Its a 24hr fitness, they have their fluorescent light on 24/7. The people at 24hr don't know, its the company that manages that aquarium that I blame. They are the one who stocks it and maintains it. They should of known better. They only care about the money and little about the welfare of the fish. I kept African cichlids for a very long time now. They are extremely active. These African cichlids were just floating. Their colors were faded.

I guess for my welfare and my reef's welfare, I think i will try to get to bed at midnight.
 
What are your thoughts on using the red LED's for the moon-light setting? Kessil has a red moon-light option.
I don't know whether red moonlight LEDs are the best option. I see a few possible problems you should critically take care of:

- Red light is another wavelength which has signalling function in plants and I think also in zooxanthellae. It is a trigger in the phytochrome system.

- Red light is photosynthetically very active.

- Visibility of red light is not good. I guess then you could leave it away completely.

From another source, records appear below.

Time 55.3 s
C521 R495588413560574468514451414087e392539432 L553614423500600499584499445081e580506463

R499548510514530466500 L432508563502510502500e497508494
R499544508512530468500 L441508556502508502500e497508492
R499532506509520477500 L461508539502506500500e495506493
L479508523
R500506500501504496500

My suggestion would be a weak yellow-green led and also a warm-white led with its low blue proportion should be suitable. Advantages: Good visibility to you and the fish and lowest photobiologic effect, low or no circadian or trigger function.
 
All good posts , no zombie fish (24 hour fitness) having a ligit cover , then if you decide leave the lights on late from time to time fish and corals don't suffer in morning hours . better stronger reef.
 
Minimal light contamination at night significantly impacts performance of Symbiodinium (zooxanthellae) during daytime hours. In addition, nighttime illumination is directly correlated with coral (and a variety of other organisms) reproduction timing, specifically via moonlight cycles with secondary association with temperature and several other factors. So yes, artificial light at night definitely has an impact on our tanks.